The Problem of Evil and our Relationships - A scholarly inquiry by Dr. Gary Knight

Marriage and the problem of evil
Not for nothing was the collection of pope John Paul’s first series of Angelus reflections entitled ‘Original Unity’ - a counterfoil to Original Sin. His corpus of addresses launched a developed theology of the body and later Evangelium Vitae - to commemorate the watershed encyclical of Paul VI: Humanae Vitae, now 50 years old. Going to the opening of scripture, the target of malice was the togetherness of our first human parents: a togetherness that, if left unimpeded, the devil would see producing other human beings able in flesh and bone, spirit and truth, to love God with a love that he, a being ‘of elevated order’, had rejected. The angel ‘of light’ (lucifer is light- bearer) had to attack what would have been a shaming. God, for his wise reasons, didn’t warn Adam or Eve that some created beings were bound and bent to contradict Him. Probably our parents would not have had the guile even to understand anything like a mendacious contradiction of their maker. Although God warned them of death, they really couldn’t have understood that either, any more than a baby in the womb understands birth.
As St. Augustine concluded after long rumination, answers to problems like: why God who is all good would allow powerful beings who turned from Him to tempt much less powerful innocent beings, are not for the human mind to gain, unaided. But the what was an efficient way to exercise our free moral will, for involuntary love would have been too meagre for God. Many doctors have explained this much of free will. Some of our betters have asked why God might even make creatures that He could foresee would become radically evil in turning from Him. If evil is the radical opposition of good as I’ve been saying, the problem remains how a creature created as well as any other could or would find or create and seize a moral vacuum. But where the fallen intellect is not up to it, the innocence of Adam and Eve was in a sense ‘above it’.
It puzzles why Eve did not put to the serpent a question: “how is it that you, a creature, know something contrary to what our Maker has said to us, also creatures?”. But it must not have even entered her mind that a creature of the all good God could in any way deceive. If Augustine dressed-up could appear and warn her from the future, like Scrooge she’d say “this is so beyond our ken that we have to dismiss it as indigestion”.
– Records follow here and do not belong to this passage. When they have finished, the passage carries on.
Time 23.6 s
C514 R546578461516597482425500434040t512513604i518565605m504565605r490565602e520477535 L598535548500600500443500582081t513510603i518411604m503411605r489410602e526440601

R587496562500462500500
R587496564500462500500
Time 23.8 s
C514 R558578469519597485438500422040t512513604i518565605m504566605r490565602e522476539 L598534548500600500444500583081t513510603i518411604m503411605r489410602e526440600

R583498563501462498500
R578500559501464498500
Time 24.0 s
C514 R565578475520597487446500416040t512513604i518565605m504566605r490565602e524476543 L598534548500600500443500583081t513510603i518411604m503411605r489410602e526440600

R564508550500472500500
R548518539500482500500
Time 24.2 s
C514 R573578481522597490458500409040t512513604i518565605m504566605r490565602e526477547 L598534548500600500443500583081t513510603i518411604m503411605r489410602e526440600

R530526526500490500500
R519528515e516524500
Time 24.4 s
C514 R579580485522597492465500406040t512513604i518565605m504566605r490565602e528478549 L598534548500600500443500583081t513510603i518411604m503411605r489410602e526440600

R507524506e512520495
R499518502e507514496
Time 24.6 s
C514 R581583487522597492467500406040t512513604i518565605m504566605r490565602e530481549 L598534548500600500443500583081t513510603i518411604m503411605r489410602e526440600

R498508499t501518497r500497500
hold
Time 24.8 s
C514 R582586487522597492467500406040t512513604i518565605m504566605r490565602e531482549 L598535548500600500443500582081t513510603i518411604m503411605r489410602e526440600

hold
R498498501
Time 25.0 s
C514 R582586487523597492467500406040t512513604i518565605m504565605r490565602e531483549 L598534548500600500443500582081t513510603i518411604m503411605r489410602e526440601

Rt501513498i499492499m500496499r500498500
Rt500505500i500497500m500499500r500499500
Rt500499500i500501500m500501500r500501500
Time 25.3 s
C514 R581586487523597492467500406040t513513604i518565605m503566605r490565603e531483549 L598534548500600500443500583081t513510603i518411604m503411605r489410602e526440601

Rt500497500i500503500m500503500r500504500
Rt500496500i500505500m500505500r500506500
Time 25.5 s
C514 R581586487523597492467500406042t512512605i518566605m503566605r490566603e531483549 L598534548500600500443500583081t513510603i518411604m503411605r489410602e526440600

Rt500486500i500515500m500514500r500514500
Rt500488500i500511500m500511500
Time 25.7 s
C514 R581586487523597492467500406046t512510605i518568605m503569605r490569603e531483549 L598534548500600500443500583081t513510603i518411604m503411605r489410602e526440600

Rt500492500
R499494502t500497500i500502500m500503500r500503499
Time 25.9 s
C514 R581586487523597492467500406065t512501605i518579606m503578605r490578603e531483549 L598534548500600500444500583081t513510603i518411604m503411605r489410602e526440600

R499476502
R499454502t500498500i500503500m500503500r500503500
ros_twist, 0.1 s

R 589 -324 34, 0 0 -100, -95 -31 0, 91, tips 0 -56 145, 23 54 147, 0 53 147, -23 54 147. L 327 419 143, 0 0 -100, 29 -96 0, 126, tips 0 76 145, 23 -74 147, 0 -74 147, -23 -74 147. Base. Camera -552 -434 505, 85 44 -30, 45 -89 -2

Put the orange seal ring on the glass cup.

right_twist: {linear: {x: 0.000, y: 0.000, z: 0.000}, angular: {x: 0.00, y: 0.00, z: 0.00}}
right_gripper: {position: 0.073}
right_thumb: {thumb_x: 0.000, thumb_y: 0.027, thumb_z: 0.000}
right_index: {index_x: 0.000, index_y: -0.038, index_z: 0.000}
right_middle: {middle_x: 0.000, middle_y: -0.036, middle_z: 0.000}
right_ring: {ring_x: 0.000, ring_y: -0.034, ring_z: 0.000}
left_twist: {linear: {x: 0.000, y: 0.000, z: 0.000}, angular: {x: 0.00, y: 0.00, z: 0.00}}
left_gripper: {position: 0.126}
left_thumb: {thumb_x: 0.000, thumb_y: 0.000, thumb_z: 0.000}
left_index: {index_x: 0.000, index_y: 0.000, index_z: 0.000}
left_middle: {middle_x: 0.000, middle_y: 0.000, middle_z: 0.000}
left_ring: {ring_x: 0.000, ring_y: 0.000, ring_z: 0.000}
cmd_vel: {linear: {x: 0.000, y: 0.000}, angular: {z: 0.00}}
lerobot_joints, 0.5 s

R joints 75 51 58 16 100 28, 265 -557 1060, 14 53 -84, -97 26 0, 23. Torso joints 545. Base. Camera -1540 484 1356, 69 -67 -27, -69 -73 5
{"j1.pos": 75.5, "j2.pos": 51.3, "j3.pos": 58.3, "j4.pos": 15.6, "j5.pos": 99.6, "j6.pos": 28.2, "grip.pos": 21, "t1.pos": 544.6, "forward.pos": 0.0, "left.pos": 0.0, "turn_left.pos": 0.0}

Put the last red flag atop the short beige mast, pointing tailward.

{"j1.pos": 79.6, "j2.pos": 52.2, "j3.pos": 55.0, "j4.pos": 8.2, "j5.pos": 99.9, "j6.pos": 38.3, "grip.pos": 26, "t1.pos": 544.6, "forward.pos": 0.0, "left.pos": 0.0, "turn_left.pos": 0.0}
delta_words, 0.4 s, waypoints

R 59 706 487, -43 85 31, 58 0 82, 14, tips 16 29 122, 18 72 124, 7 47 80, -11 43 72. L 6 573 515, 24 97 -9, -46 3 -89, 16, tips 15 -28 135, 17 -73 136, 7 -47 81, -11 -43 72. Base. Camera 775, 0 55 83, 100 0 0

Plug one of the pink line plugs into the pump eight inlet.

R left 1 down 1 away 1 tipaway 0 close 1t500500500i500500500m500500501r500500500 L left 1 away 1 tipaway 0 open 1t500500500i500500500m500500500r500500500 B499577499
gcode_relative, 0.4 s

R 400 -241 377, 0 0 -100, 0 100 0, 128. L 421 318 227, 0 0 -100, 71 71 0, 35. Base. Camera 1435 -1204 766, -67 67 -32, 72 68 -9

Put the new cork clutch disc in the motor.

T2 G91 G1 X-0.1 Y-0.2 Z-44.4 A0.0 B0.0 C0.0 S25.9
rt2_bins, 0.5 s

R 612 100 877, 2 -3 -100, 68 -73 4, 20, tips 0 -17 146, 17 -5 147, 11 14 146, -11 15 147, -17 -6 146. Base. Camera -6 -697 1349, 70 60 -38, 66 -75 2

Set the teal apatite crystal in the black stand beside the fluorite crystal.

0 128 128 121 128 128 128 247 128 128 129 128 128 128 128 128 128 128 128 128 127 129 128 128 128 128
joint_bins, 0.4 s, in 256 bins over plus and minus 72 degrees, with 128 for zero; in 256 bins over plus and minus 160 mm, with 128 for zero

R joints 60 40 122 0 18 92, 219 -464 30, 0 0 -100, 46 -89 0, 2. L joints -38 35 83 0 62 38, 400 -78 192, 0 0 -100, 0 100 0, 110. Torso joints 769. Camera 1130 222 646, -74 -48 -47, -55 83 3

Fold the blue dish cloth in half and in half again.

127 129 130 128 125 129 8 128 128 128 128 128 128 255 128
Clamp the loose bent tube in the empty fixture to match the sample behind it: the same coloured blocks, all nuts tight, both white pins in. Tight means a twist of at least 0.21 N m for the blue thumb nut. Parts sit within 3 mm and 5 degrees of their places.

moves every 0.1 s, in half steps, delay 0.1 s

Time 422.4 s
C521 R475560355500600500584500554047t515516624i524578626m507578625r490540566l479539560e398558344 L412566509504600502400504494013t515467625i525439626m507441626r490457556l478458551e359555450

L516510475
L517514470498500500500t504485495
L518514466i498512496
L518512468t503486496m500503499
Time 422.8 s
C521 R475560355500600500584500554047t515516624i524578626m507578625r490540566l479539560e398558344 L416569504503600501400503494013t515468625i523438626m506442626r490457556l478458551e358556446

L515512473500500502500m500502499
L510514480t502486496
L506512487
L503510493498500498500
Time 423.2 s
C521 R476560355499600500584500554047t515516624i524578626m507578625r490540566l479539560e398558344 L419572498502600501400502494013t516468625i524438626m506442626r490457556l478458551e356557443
We cannot fail to see that in satan’s cross-hairs was human progeny, man fulfilling God’s mandate to fruitfully multiply. The dreaded multiplying he halved right away, provoking Cain to kill Abel in jealous rage. Then he’d whip tribes into such debauchery that only the family of Noah could survive the purging (starting maybe in Turkey’s Valley of the Eight). Through the ages this insatiable enemy would not be satisfied to snare any number of souls in his netherworld: he had to repeatedly foment mass genocides. The fact that God visited death on Adam without eradicating his progeny was a sign - resented by satan - that through marriage the human race should endure until the woman’s anointed seed would crush the serpent’s head. We may picture an insidious viper, but Apocalypse sees this whom God rebuked as a dragon able to pull a third of the luminaries (even other angels) from the firmament. It was no little asp with darting tongue.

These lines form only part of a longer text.